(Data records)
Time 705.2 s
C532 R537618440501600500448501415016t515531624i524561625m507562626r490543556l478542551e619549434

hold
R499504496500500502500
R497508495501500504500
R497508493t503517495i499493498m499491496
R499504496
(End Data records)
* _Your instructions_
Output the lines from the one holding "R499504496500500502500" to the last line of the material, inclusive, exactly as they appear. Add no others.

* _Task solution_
R499504496500500502500
R497508495501500504500
R497508493t503517495i499493498m499491496
R499504496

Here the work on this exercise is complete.